Tiger Mother’s harsh parenting techniques do not ensure superiority

We read with alarm the controversial article “Why Chinese mothers are superior” published by The Wall Street Journal two weeks ago. Amy Chua, a successful Yale Law School professor, author, and Chinese mother, presented audiences with an excerpt from her upcoming book, Battle Hymn of the Tiger Mother, detailing exactly what the article title suggests in a rather arrogant and close-minded fashion.

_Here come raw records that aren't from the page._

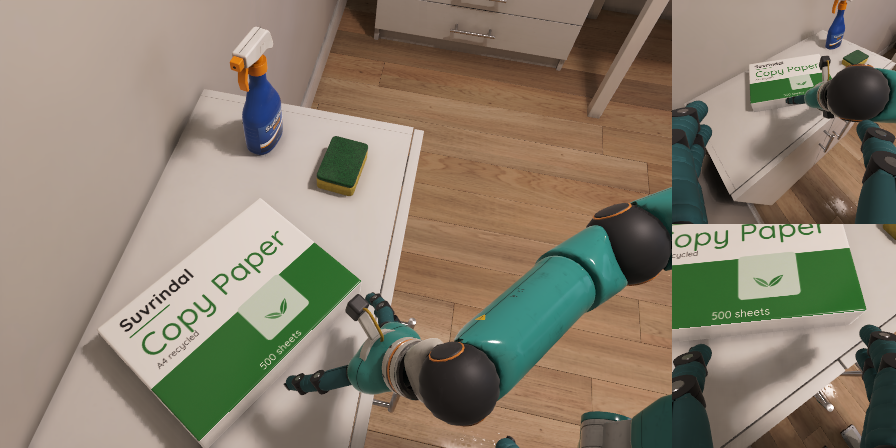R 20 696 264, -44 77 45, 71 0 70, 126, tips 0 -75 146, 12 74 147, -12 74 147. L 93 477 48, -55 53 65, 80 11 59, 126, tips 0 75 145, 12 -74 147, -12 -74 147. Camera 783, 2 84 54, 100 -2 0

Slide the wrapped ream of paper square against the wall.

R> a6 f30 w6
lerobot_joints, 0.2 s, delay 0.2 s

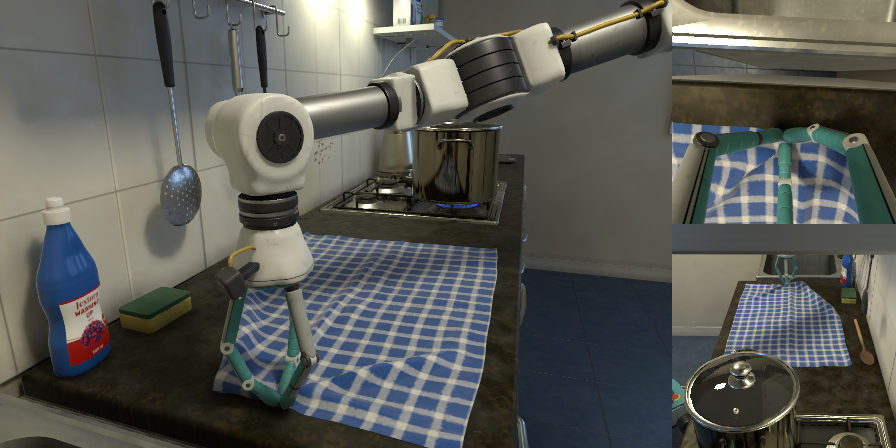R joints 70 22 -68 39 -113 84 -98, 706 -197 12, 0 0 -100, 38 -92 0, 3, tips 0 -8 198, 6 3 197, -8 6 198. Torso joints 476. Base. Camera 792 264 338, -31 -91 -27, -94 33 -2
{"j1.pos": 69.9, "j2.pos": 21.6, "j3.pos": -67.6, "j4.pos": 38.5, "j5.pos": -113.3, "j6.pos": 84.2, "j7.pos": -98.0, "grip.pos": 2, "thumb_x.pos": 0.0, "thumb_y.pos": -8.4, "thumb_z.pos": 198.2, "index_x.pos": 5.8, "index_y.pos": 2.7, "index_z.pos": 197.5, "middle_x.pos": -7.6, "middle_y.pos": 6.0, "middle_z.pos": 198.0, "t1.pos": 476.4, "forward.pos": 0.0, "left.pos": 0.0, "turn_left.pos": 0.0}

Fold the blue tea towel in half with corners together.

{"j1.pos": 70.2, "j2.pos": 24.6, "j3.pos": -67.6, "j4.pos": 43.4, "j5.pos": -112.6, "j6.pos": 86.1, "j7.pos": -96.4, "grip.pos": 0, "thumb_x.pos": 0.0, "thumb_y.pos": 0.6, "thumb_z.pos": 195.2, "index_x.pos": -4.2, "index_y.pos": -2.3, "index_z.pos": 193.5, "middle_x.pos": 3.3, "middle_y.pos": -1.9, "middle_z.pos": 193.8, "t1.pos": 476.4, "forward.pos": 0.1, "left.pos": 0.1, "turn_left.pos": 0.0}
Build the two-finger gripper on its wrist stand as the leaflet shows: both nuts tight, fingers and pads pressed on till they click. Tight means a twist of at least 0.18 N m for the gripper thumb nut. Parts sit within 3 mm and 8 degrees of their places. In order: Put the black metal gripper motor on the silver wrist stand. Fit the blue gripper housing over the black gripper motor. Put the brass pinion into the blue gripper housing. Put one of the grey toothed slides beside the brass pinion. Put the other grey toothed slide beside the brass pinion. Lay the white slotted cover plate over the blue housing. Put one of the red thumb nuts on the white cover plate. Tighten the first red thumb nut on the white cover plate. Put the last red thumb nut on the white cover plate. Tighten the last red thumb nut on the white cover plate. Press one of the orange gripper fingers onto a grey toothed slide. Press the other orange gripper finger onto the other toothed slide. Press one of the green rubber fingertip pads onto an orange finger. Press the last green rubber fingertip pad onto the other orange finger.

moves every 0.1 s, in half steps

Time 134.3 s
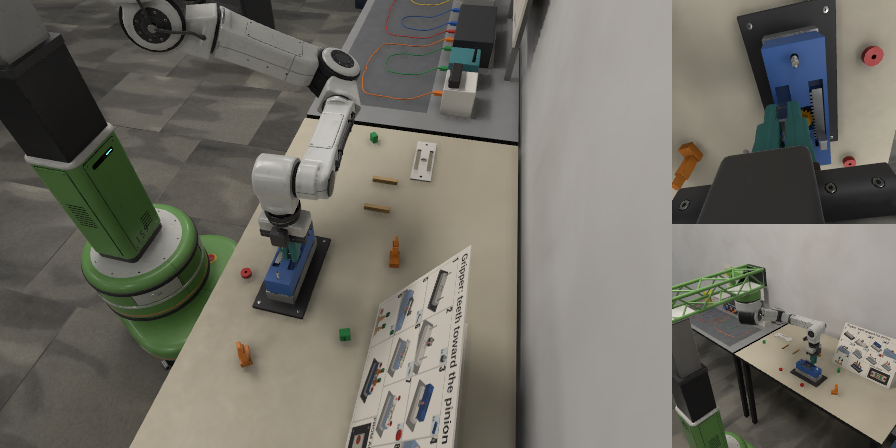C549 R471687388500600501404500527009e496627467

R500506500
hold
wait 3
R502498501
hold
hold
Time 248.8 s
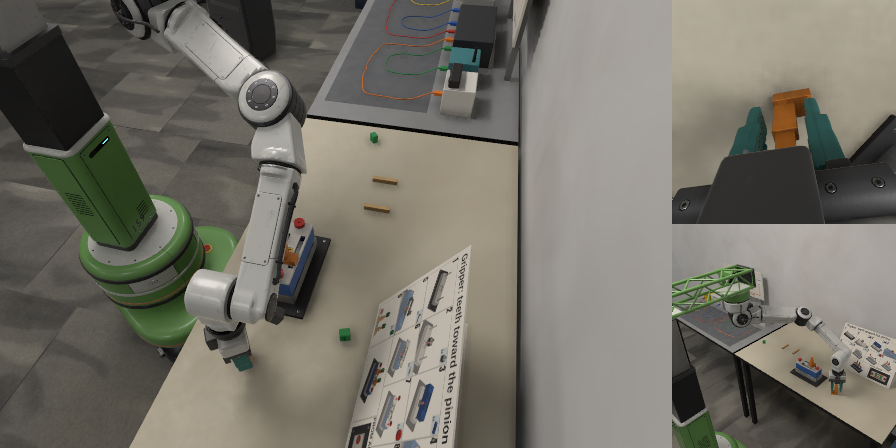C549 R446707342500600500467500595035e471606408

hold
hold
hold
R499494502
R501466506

At first glance, the glowing accolades Chua says her daughters have received for their piano prowess, perfect grades, and being great at life in general would intimidate the average bystander. But what we see in this praise is just one facet of success. Chua’s parenting ways do have merit, and stereotypes often have a kernel of truth, yet Chua’s article is just a self-serving glorification of herself.

To be fair, the entire “Asian parent” stereotype does have wide acceptance and an impressive track record. Singapore, South Korea, and Japan consistently compete for the top spots in science and math test scores, with up-and-coming China not far behind. While Asian-Americans make up only 5 percent of the population in the U.S., their presence is disproportionately represented in universities. But before we give Chua and her stereotype too much credit, how do we explain that Asian-Americans — especially young Asian-American women ages 15 to 24 — have the highest suicide rate in America out of all minority groups? Unyielding pressure to succeed may have tragic consequences.

Chua’s blunt glorification of Asian parenting cannot justify itself with her or her children’s success. One nasty line, “Western parents have to struggle with their own conflicted feelings about achievement, and try to persuade themselves that they’re not disappointed about how their kids turned out,” is just one example of racism and arrogance combined with an inflated self-worth. Parenting is one of the most unconstrained jobs there is, and each parent instills diverse values that he or she deems vital to healthy growth, both physically and mentally. Condensing an 18-year stretch into a formula is not smart at all, but rather pessimistic — strict parenting, no independence, and a nothing-but-perfectionism attitude suggests that Chua does not believe she can raise two “successful” daughters by being nothing short of a tyrant, but also that she thinks that only by imposing mental duress and pressure will anyone find happiness. At the very least, she could be tactful.